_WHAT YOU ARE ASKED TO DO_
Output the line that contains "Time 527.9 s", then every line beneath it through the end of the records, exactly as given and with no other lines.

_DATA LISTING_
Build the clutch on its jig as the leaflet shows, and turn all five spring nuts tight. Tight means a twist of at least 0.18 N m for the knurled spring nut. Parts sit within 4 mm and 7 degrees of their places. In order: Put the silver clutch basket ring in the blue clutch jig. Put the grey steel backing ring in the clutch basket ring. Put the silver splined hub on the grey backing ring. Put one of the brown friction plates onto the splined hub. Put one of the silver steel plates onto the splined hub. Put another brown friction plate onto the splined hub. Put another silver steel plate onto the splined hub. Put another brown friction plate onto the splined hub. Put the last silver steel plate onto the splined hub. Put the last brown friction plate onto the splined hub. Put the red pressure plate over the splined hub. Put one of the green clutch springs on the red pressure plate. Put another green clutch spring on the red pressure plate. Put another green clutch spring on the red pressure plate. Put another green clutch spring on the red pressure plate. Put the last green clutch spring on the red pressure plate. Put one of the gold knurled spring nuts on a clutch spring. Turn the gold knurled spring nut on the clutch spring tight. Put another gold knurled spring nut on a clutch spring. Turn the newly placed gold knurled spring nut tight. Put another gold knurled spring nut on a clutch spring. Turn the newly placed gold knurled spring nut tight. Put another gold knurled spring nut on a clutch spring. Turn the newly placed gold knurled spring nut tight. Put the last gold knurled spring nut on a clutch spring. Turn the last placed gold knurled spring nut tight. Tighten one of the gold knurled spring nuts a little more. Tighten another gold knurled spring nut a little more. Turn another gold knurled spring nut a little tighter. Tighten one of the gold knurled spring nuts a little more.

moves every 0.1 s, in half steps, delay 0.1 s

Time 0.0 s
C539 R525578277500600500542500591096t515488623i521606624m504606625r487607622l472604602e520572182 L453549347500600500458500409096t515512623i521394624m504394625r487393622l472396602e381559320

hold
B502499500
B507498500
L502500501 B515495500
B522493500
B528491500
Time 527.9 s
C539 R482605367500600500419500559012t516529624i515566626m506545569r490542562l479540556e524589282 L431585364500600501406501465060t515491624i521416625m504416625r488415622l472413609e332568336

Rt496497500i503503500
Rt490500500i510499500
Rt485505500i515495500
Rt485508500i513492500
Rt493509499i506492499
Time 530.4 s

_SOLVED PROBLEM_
Time 527.9 s
C539 R482605367500600500419500559012t516529624i515566626m506545569r490542562l479540556e524589282 L431585364500600501406501465060t515491624i521416625m504416625r488415622l472413609e332568336

Rt496497500i503503500
Rt490500500i510499500
Rt485505500i515495500
Rt485508500i513492500
Rt493509499i506492499
Time 530.4 s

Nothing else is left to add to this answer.